VideoRAG is an innovative search-enhanced generation framework designed specifically for understanding and processing extremely long context videos. It realizes the understanding of unlimited length videos by combining graph-driven text knowledge anchoring and hierarchical multimodal context coding. This framework is able to dynamically build knowledge graphs, maintain semantic coherence of multi-video contexts, and optimize retrieval efficiency through an adaptive multimodal fusion mechanism. The main advantages of VideoRAG include efficient and extremely long context video processing capabilities, structured video knowledge indexing, and multimodal retrieval capabilities, enabling it to provide comprehensive answers to complex queries. This framework has important technical value and application prospects in the field of long video understanding.
Demand population:
"This product is suitable for researchers, developers, and professionals in related fields who need to process and understand extremely long context videos, such as video content creators in the education field, film and television production teams, and companies that need to extract knowledge from large amounts of videos.

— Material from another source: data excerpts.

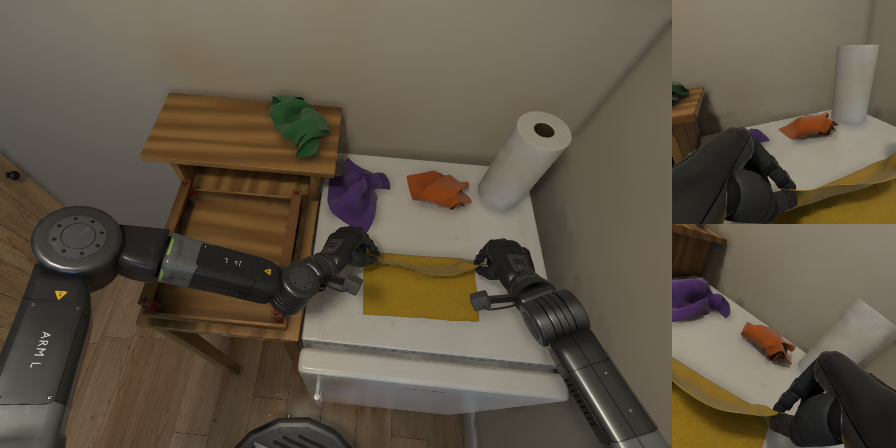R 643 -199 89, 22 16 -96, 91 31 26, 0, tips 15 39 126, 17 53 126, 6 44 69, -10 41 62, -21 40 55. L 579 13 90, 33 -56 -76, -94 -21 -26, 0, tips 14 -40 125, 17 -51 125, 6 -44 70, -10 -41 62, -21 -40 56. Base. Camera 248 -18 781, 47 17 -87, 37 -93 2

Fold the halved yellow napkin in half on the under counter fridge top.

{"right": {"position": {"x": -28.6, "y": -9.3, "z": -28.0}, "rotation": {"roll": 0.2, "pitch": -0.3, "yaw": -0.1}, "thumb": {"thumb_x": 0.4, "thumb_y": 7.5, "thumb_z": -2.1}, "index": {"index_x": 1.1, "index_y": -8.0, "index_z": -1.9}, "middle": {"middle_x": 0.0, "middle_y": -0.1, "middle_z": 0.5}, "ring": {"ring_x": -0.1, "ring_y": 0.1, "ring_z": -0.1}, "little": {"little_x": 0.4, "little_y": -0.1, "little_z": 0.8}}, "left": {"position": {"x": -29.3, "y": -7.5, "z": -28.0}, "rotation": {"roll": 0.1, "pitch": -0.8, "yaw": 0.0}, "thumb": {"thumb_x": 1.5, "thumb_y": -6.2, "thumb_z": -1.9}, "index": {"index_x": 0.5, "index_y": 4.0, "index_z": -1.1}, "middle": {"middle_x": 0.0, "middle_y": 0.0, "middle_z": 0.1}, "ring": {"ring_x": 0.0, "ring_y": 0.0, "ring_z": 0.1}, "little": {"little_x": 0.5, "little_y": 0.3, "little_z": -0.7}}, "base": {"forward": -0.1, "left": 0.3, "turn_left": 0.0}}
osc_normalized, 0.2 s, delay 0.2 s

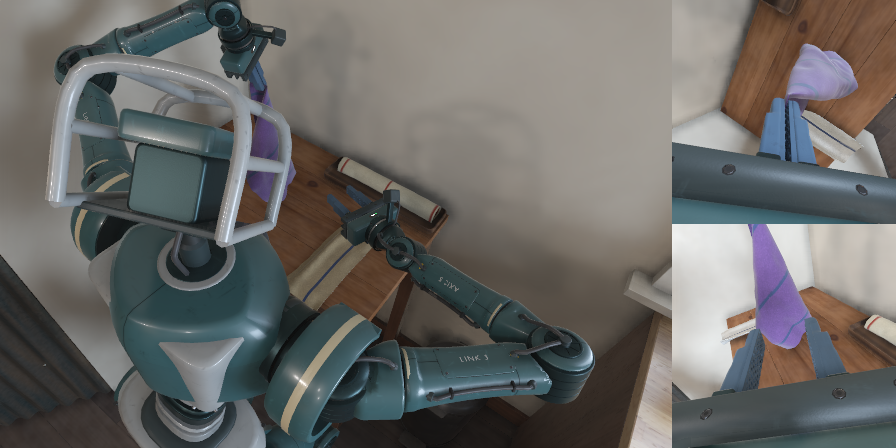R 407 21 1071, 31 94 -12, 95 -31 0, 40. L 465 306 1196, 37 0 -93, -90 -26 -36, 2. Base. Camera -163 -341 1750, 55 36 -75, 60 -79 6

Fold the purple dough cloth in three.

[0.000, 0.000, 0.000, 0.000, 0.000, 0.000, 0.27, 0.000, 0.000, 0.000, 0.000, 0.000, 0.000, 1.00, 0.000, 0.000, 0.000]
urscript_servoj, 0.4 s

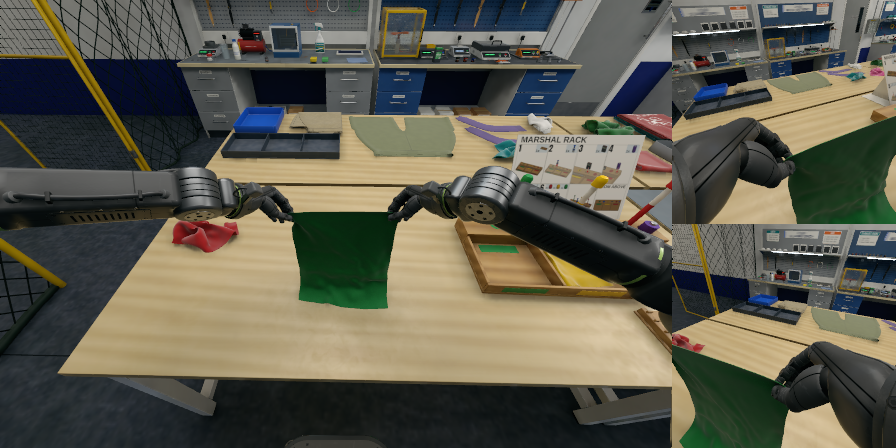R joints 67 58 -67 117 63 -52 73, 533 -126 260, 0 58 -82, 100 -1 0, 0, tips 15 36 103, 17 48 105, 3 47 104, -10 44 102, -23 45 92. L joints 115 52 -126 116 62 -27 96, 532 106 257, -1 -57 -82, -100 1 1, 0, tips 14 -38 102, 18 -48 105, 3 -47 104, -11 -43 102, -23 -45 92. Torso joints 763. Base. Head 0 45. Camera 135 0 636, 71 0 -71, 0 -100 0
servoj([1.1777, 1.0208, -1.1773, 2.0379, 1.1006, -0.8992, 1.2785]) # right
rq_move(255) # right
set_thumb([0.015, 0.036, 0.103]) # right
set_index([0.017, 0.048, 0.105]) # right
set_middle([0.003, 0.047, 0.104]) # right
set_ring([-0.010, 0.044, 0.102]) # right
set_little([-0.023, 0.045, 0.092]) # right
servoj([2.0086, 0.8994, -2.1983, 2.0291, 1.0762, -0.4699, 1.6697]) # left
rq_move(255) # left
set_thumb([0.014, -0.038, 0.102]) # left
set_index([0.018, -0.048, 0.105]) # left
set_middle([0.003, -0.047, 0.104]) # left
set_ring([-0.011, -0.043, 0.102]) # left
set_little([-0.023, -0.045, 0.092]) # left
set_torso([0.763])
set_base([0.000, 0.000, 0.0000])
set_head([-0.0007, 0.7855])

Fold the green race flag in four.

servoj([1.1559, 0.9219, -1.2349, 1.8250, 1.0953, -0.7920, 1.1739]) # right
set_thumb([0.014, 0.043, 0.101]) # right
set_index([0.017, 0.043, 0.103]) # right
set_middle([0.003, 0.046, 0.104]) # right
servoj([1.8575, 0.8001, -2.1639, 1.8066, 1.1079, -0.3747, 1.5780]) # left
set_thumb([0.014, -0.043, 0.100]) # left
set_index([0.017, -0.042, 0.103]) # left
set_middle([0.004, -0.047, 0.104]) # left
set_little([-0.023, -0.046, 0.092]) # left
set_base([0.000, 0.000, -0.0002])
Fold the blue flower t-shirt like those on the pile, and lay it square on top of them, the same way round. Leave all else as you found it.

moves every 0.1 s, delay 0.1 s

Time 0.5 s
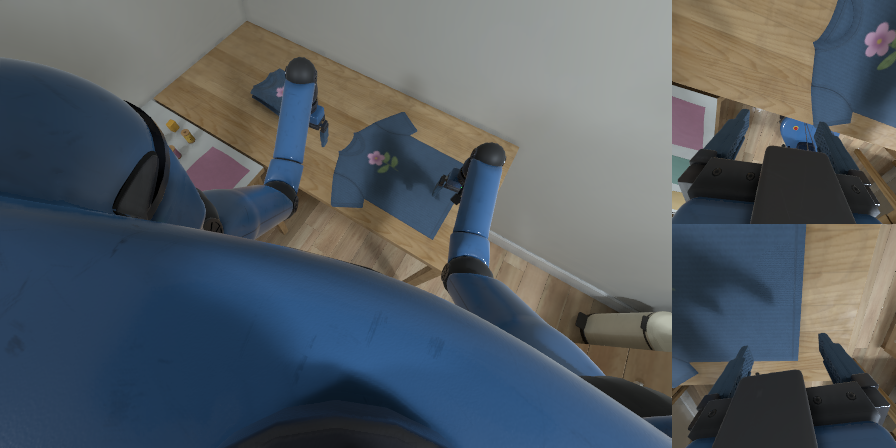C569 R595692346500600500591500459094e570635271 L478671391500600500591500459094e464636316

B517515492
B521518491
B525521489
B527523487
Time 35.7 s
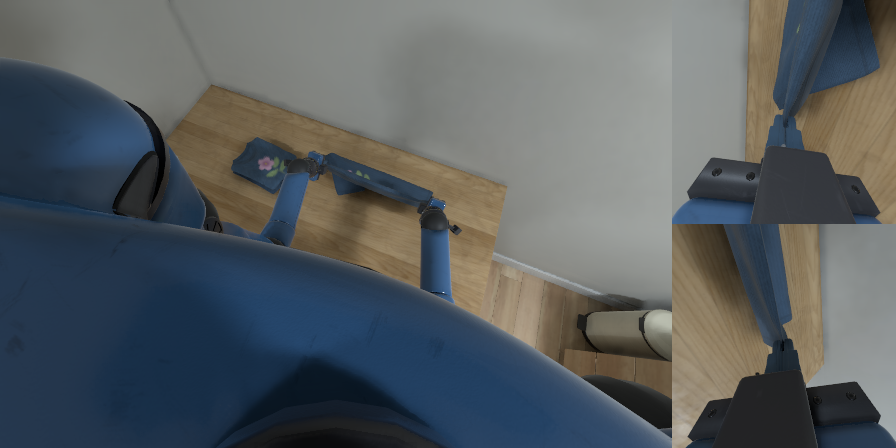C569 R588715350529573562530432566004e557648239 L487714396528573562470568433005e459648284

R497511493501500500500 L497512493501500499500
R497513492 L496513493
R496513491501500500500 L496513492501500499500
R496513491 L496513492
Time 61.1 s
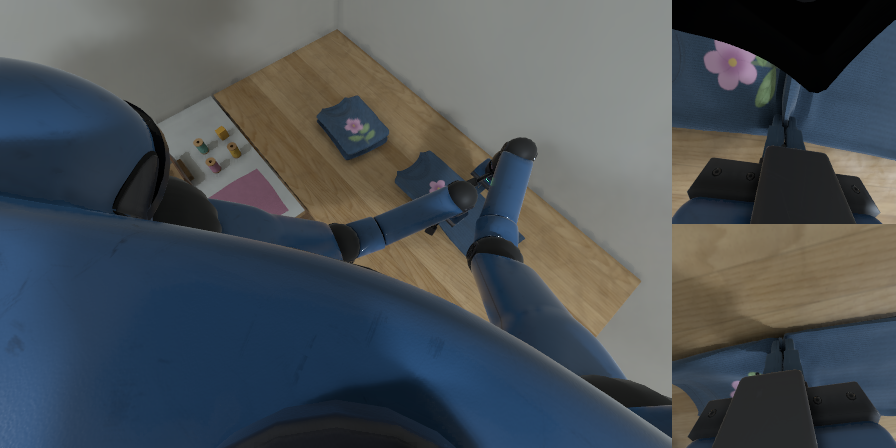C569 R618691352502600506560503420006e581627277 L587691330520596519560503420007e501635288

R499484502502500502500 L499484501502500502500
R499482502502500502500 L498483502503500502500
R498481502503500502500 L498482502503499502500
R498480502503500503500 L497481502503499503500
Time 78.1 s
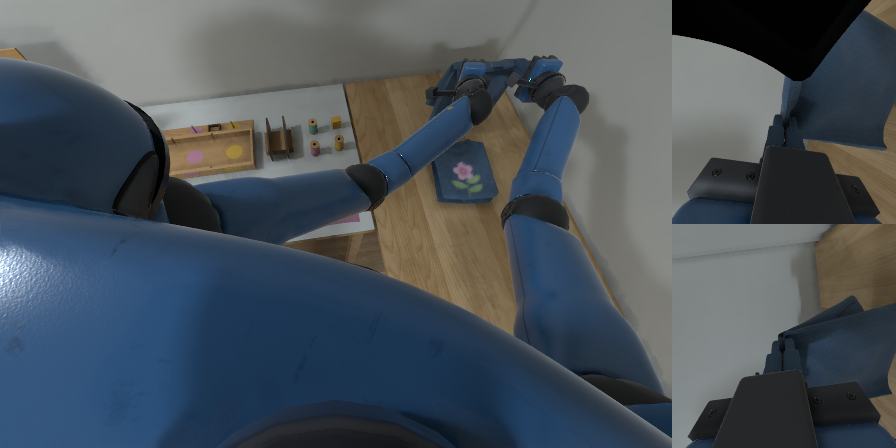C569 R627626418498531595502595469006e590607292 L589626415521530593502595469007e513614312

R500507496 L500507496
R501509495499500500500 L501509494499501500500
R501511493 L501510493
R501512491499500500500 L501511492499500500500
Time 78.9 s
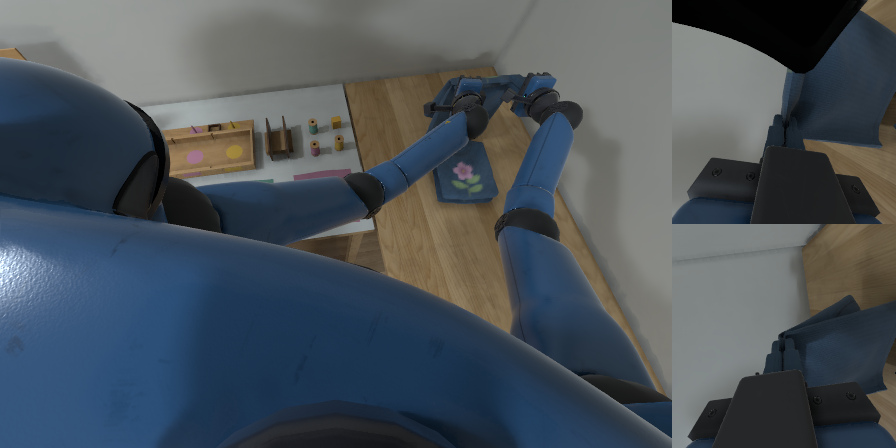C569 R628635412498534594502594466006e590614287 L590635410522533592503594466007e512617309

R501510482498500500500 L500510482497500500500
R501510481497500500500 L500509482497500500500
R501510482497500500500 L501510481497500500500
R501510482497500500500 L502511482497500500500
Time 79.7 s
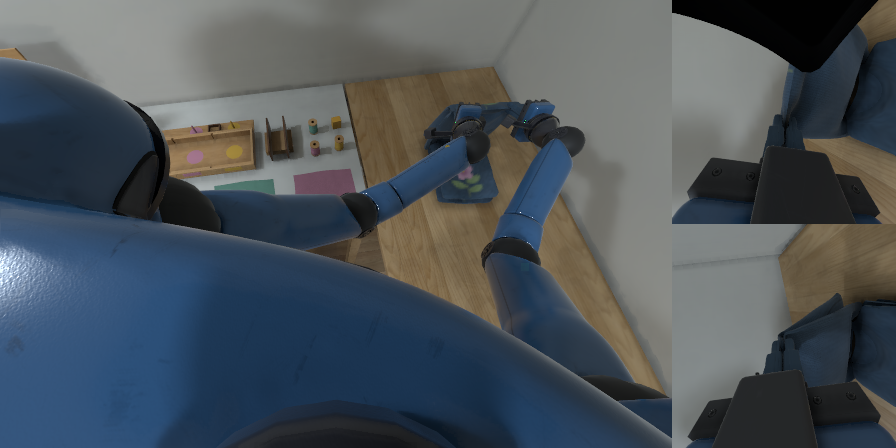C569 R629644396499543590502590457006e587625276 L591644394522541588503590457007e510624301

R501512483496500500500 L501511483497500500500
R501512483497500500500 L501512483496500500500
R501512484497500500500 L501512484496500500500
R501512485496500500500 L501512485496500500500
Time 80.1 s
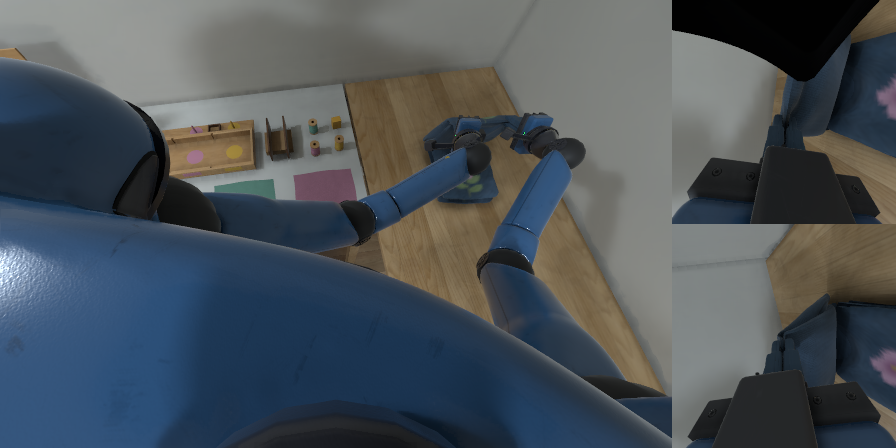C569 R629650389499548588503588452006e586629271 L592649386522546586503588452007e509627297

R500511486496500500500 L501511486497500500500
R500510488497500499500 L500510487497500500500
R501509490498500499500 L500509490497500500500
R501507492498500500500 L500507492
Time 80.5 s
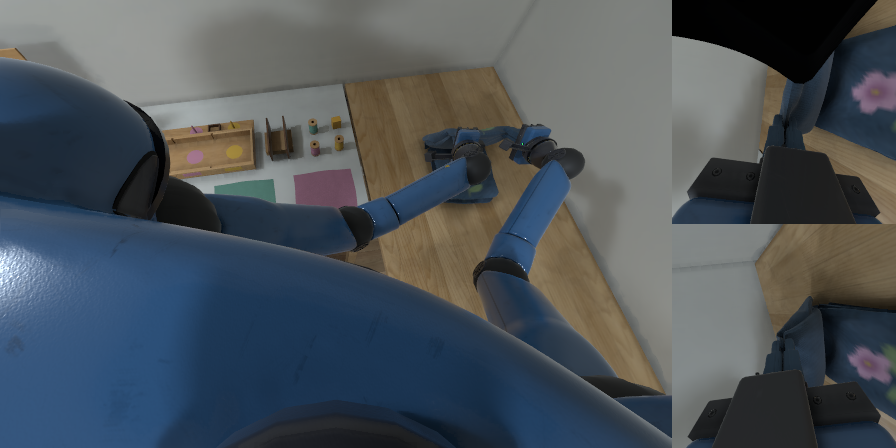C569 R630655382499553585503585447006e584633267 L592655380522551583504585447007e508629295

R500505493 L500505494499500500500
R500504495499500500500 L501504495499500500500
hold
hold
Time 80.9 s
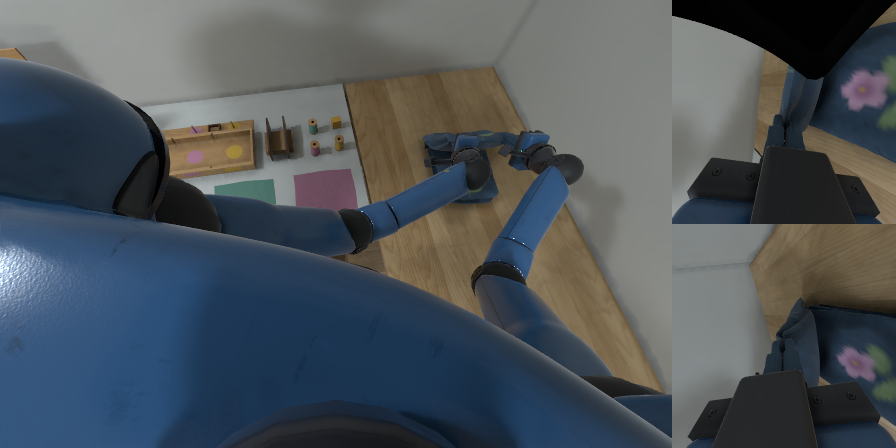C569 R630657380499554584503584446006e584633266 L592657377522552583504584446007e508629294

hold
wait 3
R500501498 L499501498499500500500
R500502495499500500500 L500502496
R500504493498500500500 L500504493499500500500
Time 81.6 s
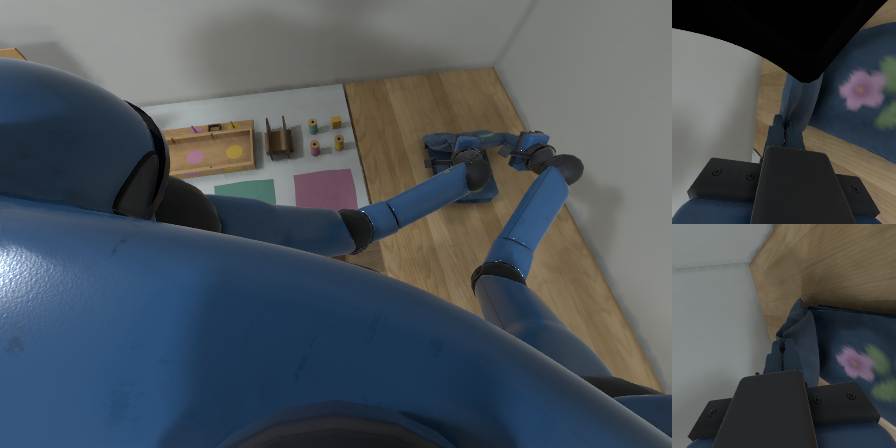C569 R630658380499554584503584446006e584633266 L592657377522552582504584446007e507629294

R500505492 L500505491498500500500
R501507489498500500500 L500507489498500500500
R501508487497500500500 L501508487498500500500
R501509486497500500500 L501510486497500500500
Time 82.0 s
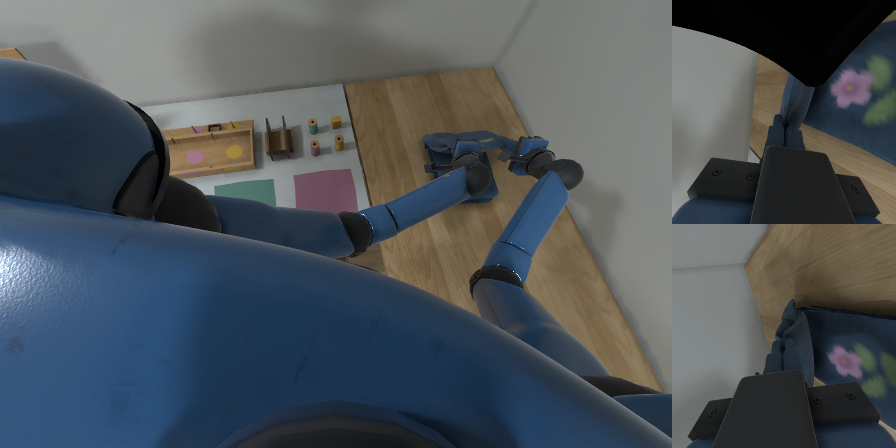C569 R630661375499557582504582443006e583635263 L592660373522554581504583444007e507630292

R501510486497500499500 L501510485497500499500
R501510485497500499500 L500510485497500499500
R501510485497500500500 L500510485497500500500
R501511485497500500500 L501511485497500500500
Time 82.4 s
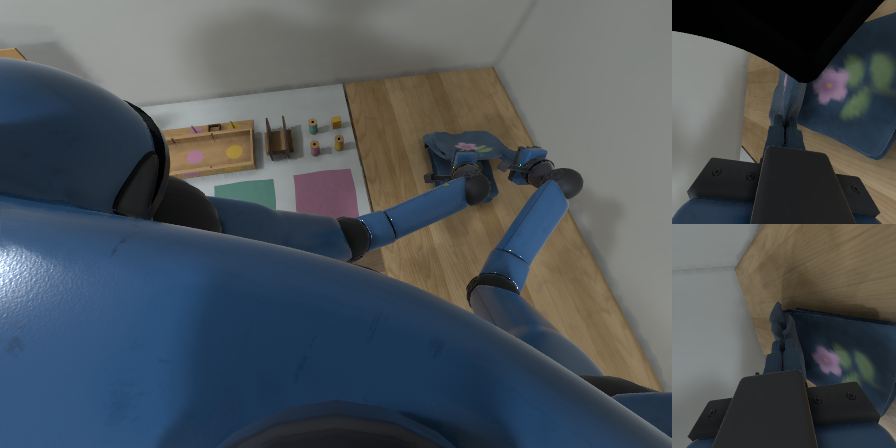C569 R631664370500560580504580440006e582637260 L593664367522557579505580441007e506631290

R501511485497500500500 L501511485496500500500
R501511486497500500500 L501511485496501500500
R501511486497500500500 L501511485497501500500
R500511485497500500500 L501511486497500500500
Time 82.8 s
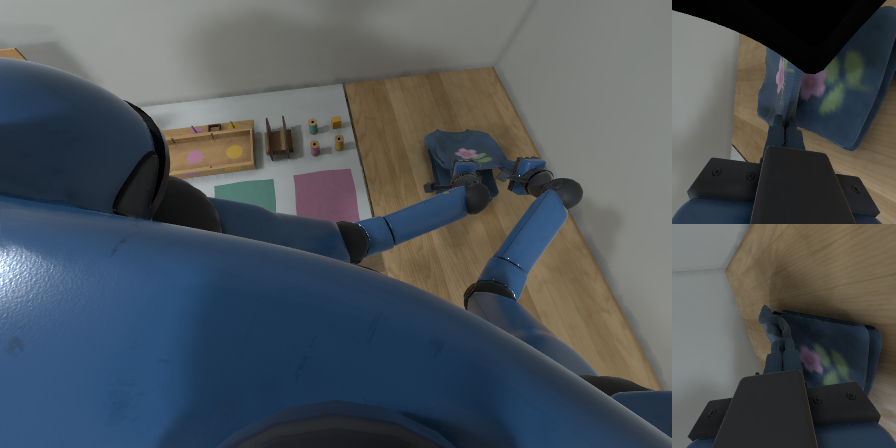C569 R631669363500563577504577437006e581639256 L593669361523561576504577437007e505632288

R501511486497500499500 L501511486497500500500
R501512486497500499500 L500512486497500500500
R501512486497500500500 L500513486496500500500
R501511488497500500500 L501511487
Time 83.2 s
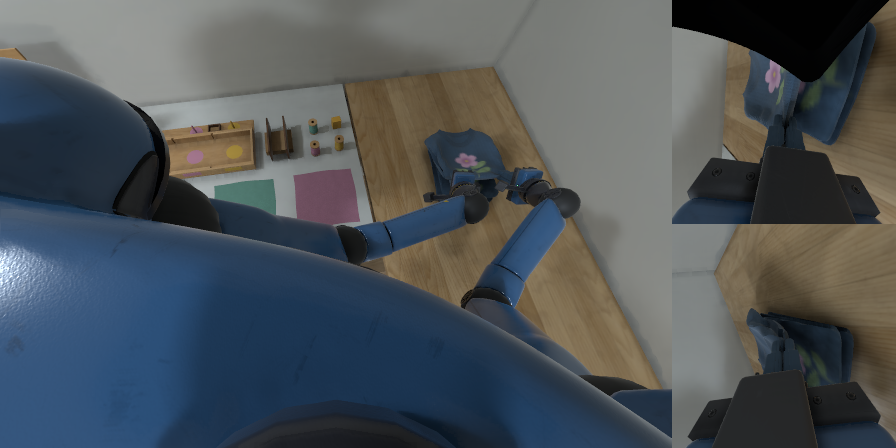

VideoRAG can help them efficiently extract valuable information from long videos, providing powerful technical support for the analysis, summary and question-and-answer of video content."
Example of usage scenarios:
Researchers can use VideoRAG to extract key knowledge points from a large number of academic lecture videos for academic research and teaching.
Film and television production teams can use VideoRAG to quickly retrieve video clips related to specific topics to improve video editing efficiency.
Businesses can use VideoRAG to extract key information from internal training videos for employee training and knowledge management.
Product Features:
Efficient and extremely long context video processing: Process hundreds of hours of video content with a single NVIDIA RTX 3090 GPU.
Structured video knowledge index: Refining hundreds of hours of video content into a structured knowledge graph.
Multimodal search: combine text semantics and visual content to accurately retrieve relevant video clips.
Support multilingual video processing: By modifying the Whisper model, multilingual video processing is supported.
Provides long video benchmark dataset: contains more than 160 videos with a total duration of more than 134 hours, covering a variety of types such as lectures, documentaries and entertainment.
Tutorials for use:
1. Create a Conda environment and install the necessary dependencies, including PyTorch, transformers, etc.
2. Download the pretrained model checkpoints for MiniCPM-V, Whisper, and ImageBind.
3. Pass the video file path list to the VideoRAG model to extract and index video knowledge.
4. Ask a query about the video content, VideoRAG will answer questions by retrieving and generating them.
5. You can support multilingual video processing by modifying the code to adapt to video content in different languages.